To ensure the balance of passenger transportation services provided by the operation department, this paper roughly arranges the departure sequence of trains based on the actual train operation chart's departure times. However, it should be noted that the actual departure time and sequence might differ from the operational chart.

(4) Availability of adequate resources for train movement:

Furthermore, it is assumed that sufficient resources, such as the number of train sets and crews, are available to facilitate the optimization of train-stopping schemes and timetable preparation.

2.1.3 Symbol definition

To ensure clarity and understanding, we will start by defining the sets, parameters, decision variables, and their corresponding symbols that are pertinent to the collaborative optimization model of the train stopping scheme and operation diagram. The definitions are presented as follows (Tables 1, 2).

Table 1 Sets, indices, and parameters

Table 2 Decision variables

2.1.4 Objective functions

2.1.4.1 Minimize the total train travel time costs

In actual railway transportation operations, the primary goal of railway authorities is to minimize operating costs without compromising the quality of passenger service. To evaluate the quality of the train timetable, the total train travel time is considered as it reflects both the turnaround time and the utilization of transportation resources. Hence, minimizing the total train travel time serves as the initial optimization objective within the model. The cost associated with the total train travel time can be represented by the sum of the time costs for all trains within the selected arc.

$$ Z_{1} = \sum\limits_{k \in K} {\sum\limits_{{\left( {i,j,t,t^{\prime}} \right) \in A^{k} }} {c_{{i,j,t,t^{\prime}}}^{k} } } \cdot x_{{i,j,t,t^{\prime}}}^{k} $$

(1)

2.1.4.2 Minimize the total train departure delay at the departure station

In order to ensure a balanced service to passengers, it is desired for trains to adhere to their desired departure time as much as possible. So the second optimization objective of this paper is to choose the minimum total departure delay of trains at the departure station.

$$ Z_{2} = \sum\limits_{k \in K} {\sum\limits_{{\left( {i,j,t,t^{\prime}} \right) \in A^{{{\text{owait}}\;}} }} {\left( {t_{{k^{\prime}}} - t_{k}^{E} } \right)} } \cdot x_{{i,j,t,t^{\prime}}}^{k} $$

(2)

2.1.4.3 Minimize the number of train stops

Each additional stop for high-speed trains results in increased starting and stopping times, as well as an extended total stopping time. This not only diminishes the high-speed and convenient advantages of these trains, impacting passenger travel experience but also leads to wasted operational capacity on the timetable. Therefore, the train stopping settings should minimize the number of unnecessary stops while still meeting the passenger flow exchange demand between stations, thereby ensuring a more rational and balanced distribution of stops. Therefore, the third optimization objective of the model is to minimize the number of stops for all trains.

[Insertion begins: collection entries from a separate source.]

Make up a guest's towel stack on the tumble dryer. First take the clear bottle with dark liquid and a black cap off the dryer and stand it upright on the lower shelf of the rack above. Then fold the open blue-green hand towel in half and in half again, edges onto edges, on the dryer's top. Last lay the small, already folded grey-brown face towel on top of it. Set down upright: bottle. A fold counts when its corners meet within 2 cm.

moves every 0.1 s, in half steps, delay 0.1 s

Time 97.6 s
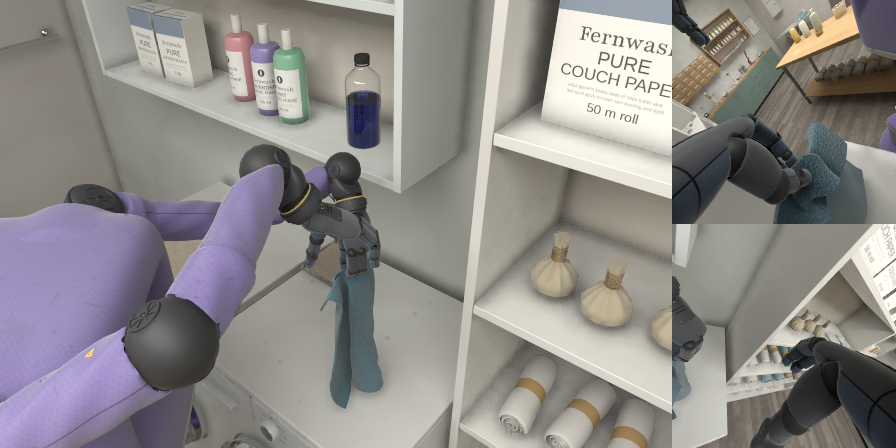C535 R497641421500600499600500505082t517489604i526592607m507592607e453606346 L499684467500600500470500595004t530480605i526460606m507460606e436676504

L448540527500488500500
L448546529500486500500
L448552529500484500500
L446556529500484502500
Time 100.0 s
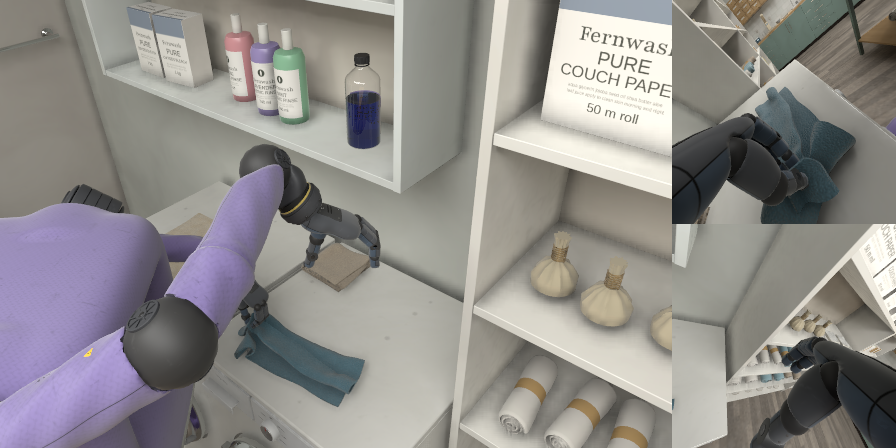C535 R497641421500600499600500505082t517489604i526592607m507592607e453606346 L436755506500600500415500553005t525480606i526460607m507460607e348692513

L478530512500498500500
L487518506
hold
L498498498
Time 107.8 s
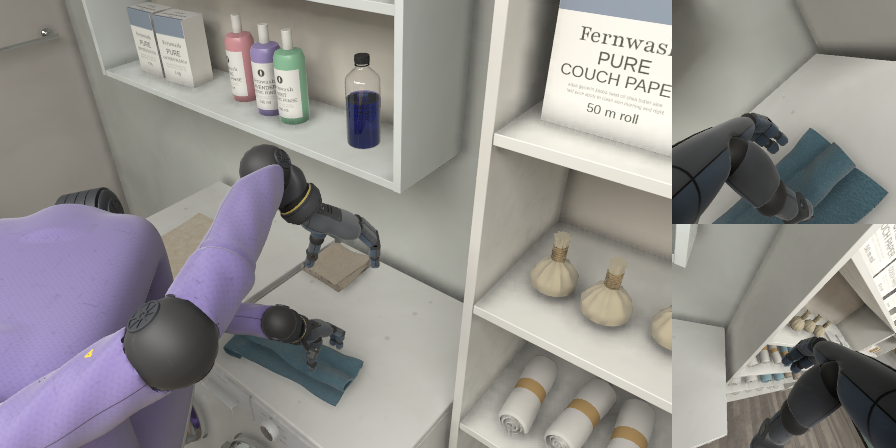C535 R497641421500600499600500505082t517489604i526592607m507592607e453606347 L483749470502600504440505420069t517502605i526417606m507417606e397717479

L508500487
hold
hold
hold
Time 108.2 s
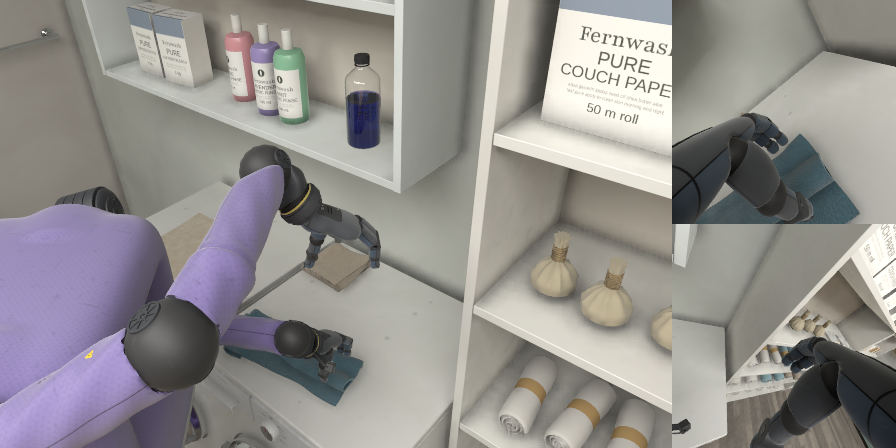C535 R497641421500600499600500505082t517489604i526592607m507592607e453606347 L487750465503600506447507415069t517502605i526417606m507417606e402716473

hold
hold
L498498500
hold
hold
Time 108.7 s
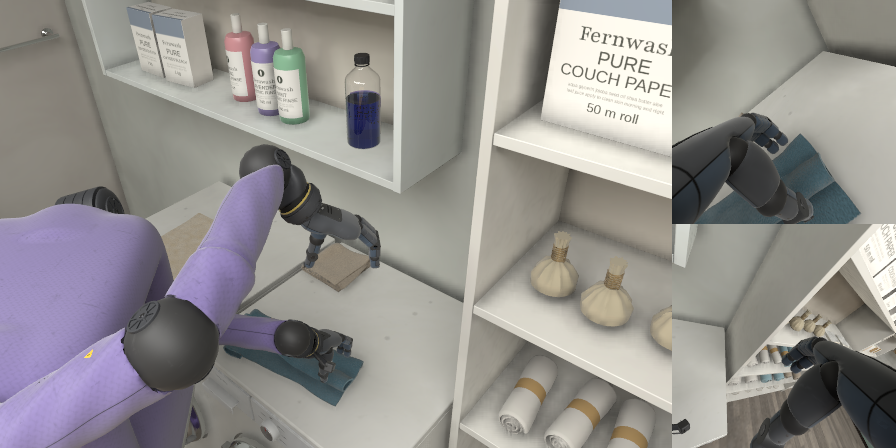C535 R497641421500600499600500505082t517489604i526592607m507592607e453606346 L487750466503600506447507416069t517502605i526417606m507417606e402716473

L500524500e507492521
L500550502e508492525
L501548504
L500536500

$$ Z_{3} = \sum\limits_{i \in N} {\sum\limits_{k \in K} {y_{ki} } } $$

(3)

In order to construct a unified optimization objective, this paper introduces the corresponding weight coefficients \(\alpha_{1}\), \(\alpha_{1}\) and \(\alpha_{2}\) to the three optimization objectives. In particular, the values of \(\alpha_{1}\) and \(\alpha_{2}\) belong to [0,1] and satisfy the condition \(\alpha_{1} + \alpha_{2} = 1\). The above problem with three optimization objectives is converted into a single-objective optimization problem, and the weighted sum of the above three costs is used as the optimization objective to construct. The objective function of Model ST is as follows.

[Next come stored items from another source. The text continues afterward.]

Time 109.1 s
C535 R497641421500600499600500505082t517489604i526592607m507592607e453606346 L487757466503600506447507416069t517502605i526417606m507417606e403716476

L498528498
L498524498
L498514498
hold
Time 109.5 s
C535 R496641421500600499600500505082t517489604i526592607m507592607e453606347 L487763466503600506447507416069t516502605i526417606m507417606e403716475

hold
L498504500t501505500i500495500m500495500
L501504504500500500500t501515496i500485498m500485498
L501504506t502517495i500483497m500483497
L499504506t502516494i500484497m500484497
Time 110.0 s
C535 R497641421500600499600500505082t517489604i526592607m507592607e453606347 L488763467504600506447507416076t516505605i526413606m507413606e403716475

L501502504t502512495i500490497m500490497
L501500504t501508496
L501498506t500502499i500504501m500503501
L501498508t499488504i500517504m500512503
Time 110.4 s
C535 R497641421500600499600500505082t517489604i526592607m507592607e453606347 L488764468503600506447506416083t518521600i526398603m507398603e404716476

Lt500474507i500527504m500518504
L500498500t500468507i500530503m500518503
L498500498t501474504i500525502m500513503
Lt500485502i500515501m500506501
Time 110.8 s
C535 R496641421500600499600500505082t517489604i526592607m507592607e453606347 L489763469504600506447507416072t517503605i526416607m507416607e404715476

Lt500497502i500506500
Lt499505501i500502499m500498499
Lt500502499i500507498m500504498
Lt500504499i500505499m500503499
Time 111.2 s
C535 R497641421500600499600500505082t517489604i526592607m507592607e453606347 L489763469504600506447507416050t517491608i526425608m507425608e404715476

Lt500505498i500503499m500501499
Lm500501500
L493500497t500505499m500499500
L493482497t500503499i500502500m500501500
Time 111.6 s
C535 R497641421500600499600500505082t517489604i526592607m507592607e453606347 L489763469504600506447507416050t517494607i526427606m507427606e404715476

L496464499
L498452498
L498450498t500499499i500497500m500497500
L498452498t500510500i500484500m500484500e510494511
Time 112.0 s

$$ \begin{aligned} minZ &= \sum\limits_{k \in K} \sum\limits_{{\left( {i,j,t,t^{\prime}} \right) \in A^{k} }} {\alpha_{1} } \cdot c_{{i,j,t,t^{\prime}}}^{k} \cdot x_{{i,j,t,t^{\prime}}}^{k} + \alpha_{1} \sum\limits_{i \in N} {\sum\limits_{k \in K} {y_{ki} } }\hfill\\ &\quad+\,\, \alpha_{2} \cdot \sum\limits_{k \in K} {\sum\limits_{{\left( {i,j,t,t^{\prime}} \right) \in A^{{{\text{ovait}}\;}} }} {\left( {t_{{k^{\prime}}} - t_{k}^{E} } \right)} } \cdot x_{{i,j,t,t^{\prime}}}^{k}\hfill \end{aligned}$$

(4)

2.1.5 Constraints

The constraints of Model ST are shown as follows.

2.1.5.1 Constraint on the number of stops of a single train

In order to meet the demand of passenger boarding and alighting, and at the same time to ensure the requirements of running speed of different classes of trains, it is necessary to determine the number of train stops. The requirements on the number of stops for different classes of trains are different, so the upper and lower limits of the number of stops for different classes of trains should be scientifically determined and constructed as follows.

$$ g_{k} \cdot G_{l} + \left( {1 - g_{k} } \right) \cdot D_{l} \le \sum\limits_{{i \in N^{k} }} {y_{ki} } \le g_{k} \cdot G_{h} + \left( {1 - g_{k} } \right) \cdot D_{h} ,\quad \forall k \in K $$

(5)

2.1.5.2 Station service frequency constraint

In order to meet the passenger demand between stations, each station has the requirement of minimum number of stops. The number of trains stopping at a station needs to meet the service frequency constraint of that station, which is constructed as follows:

$$ \sum\limits_{k \in K} {y_{ki} } \ge \underline{{f^{i} }} ,\quad \forall i \in N $$

(6)

2.1.5.3 Train stopping time constraints

In the space–time network, the selection of station stop arcs in the space–time path of the train and their space–time length describe the stopping operation of the train and the corresponding stopping time. If \(y_{ki} = 1\), train \(k\) stops at station \(i\) (not the train departure and arrival station), the stopping time of train \(k\) at station \(i\) should be no less than the minimum stopping time \(t_{i}^{min}\) to ensure that the train can successfully complete the necessary technical operations, such as passenger boarding and alighting, crew shift change, etc., during the stopping. Based on the correlation analysis of the train stopping scheme and the operation diagram decision variables before, the following is constructed.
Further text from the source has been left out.